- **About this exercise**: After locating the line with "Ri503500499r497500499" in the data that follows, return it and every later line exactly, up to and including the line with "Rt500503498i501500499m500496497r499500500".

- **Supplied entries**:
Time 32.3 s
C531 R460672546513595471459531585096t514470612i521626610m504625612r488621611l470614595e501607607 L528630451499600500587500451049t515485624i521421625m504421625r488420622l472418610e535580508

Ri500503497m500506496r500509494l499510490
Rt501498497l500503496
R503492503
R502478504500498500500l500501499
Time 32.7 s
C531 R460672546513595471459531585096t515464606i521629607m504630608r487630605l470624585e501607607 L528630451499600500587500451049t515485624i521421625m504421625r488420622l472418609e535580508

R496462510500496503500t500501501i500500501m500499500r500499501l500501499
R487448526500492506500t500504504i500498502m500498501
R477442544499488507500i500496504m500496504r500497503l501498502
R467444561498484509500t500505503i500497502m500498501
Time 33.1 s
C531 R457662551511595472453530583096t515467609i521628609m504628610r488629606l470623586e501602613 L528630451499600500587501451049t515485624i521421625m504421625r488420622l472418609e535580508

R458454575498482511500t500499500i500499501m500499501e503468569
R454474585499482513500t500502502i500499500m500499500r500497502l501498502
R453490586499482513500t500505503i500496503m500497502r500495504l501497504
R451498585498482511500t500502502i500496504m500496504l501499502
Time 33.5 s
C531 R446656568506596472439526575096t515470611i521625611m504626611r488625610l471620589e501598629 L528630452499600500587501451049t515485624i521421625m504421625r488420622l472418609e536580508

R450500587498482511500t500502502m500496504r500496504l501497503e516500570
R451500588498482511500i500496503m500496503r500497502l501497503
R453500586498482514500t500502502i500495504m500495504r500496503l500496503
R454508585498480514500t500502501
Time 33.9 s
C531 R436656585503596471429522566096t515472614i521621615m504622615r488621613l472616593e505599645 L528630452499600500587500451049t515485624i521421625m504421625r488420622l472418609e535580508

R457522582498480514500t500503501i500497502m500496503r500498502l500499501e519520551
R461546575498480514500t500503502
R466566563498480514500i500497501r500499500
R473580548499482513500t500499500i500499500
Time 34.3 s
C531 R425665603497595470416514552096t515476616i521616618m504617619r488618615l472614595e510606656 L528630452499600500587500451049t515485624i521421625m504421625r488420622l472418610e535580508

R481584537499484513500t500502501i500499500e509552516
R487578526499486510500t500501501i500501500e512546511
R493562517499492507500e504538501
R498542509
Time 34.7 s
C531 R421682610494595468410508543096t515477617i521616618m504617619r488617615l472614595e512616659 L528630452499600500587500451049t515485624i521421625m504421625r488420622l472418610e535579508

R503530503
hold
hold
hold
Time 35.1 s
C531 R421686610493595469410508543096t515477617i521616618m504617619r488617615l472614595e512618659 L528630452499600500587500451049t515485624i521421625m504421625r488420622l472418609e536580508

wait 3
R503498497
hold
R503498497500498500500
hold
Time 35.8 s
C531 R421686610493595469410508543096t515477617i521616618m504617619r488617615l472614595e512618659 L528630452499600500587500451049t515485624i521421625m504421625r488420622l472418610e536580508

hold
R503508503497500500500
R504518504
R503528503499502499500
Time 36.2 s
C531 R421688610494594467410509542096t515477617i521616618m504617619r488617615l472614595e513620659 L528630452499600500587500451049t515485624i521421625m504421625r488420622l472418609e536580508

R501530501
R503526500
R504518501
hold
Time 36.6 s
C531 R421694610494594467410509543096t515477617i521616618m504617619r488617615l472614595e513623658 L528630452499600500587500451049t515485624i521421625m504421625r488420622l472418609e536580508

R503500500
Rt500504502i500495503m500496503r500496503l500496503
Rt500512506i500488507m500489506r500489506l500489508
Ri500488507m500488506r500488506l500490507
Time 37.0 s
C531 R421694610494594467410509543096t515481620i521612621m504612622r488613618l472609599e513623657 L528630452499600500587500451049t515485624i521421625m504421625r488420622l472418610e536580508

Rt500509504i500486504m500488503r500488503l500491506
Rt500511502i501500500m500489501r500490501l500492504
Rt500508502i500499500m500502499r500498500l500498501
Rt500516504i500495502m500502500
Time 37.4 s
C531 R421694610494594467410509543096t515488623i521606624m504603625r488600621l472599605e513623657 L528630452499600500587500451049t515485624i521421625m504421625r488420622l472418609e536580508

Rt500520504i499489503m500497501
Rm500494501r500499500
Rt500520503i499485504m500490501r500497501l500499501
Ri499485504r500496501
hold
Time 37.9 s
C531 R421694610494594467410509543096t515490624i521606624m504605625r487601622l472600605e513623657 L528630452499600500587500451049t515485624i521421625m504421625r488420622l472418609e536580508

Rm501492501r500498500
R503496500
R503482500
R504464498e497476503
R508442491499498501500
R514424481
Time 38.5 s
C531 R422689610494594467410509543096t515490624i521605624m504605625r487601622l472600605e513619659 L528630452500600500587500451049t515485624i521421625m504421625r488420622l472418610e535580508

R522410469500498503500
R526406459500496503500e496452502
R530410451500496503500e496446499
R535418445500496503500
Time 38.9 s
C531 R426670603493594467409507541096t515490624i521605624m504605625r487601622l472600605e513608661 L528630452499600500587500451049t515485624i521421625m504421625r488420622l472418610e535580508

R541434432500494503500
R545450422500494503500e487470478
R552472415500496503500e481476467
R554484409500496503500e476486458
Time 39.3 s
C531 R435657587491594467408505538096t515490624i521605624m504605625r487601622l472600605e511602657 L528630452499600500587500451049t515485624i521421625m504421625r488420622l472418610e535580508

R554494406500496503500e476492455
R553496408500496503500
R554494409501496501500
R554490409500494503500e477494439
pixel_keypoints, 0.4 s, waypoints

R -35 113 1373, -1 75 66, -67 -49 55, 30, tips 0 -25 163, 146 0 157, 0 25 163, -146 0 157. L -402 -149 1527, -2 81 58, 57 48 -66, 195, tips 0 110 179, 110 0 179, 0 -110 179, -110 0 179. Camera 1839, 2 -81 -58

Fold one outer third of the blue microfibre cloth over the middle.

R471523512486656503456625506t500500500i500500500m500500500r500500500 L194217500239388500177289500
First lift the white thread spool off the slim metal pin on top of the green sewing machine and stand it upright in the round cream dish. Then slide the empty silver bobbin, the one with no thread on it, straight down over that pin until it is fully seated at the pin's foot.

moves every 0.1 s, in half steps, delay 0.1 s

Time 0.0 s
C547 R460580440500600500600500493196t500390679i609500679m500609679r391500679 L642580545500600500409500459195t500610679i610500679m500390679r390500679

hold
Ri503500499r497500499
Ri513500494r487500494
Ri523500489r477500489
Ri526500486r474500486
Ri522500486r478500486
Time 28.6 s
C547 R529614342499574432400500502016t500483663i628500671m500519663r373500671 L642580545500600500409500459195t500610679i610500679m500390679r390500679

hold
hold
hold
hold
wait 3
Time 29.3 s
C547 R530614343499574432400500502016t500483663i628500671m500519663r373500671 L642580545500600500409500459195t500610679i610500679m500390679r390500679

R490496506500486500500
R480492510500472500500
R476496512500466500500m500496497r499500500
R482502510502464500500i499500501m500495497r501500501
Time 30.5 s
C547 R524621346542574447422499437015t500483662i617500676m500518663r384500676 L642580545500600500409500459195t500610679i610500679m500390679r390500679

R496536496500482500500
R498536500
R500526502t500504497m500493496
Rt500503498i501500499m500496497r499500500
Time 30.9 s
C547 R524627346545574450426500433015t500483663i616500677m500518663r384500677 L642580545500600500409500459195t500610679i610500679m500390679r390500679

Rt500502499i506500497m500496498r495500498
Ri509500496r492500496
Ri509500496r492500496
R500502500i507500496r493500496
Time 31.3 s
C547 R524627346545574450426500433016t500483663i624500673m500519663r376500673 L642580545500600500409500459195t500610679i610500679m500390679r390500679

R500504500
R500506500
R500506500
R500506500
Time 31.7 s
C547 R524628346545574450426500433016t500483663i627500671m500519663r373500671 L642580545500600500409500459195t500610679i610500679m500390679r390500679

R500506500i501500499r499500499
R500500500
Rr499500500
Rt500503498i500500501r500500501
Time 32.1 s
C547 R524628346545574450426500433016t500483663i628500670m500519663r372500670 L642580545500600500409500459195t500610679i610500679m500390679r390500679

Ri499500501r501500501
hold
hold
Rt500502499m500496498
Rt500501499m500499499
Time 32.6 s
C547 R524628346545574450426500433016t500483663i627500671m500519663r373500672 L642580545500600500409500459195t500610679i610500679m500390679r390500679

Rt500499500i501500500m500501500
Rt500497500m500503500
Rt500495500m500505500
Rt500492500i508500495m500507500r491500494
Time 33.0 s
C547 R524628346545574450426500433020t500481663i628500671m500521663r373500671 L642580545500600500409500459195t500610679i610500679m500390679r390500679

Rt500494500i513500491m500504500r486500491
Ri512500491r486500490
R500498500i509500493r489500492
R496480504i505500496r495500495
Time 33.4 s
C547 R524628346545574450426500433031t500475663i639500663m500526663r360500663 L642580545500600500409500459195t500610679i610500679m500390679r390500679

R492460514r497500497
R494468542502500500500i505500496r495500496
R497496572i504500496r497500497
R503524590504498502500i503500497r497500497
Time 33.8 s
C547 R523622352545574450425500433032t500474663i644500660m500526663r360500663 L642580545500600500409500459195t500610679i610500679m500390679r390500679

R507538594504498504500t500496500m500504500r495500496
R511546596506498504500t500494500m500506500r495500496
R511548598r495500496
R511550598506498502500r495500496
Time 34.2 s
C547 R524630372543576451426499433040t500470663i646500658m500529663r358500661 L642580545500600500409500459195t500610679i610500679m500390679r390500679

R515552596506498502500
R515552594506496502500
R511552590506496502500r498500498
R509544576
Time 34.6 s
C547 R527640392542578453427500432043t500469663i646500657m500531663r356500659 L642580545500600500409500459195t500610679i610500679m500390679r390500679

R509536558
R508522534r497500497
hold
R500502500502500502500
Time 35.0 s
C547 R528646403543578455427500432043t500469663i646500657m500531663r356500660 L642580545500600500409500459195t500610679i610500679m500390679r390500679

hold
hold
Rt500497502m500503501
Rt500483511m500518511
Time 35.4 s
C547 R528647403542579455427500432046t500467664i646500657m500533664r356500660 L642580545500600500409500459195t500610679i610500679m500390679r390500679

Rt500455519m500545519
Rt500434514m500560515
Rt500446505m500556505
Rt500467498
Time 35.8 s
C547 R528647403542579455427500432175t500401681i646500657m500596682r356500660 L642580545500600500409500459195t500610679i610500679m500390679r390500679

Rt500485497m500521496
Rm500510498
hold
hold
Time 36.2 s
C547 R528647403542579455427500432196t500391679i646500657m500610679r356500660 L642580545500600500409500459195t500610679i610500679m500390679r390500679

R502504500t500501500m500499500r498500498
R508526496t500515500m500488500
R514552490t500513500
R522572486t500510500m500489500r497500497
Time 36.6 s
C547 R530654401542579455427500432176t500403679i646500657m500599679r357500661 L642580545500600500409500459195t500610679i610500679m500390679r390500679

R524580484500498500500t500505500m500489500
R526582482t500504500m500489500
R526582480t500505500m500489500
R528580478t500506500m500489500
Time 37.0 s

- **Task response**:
Ri503500499r497500499
Ri513500494r487500494
Ri523500489r477500489
Ri526500486r474500486
Ri522500486r478500486
Time 28.6 s
C547 R529614342499574432400500502016t500483663i628500671m500519663r373500671 L642580545500600500409500459195t500610679i610500679m500390679r390500679

hold
hold
hold
hold
wait 3
Time 29.3 s
C547 R530614343499574432400500502016t500483663i628500671m500519663r373500671 L642580545500600500409500459195t500610679i610500679m500390679r390500679

R490496506500486500500
R480492510500472500500
R476496512500466500500m500496497r499500500
R482502510502464500500i499500501m500495497r501500501
Time 30.5 s
C547 R524621346542574447422499437015t500483662i617500676m500518663r384500676 L642580545500600500409500459195t500610679i610500679m500390679r390500679

R496536496500482500500
R498536500
R500526502t500504497m500493496
Rt500503498i501500499m500496497r499500500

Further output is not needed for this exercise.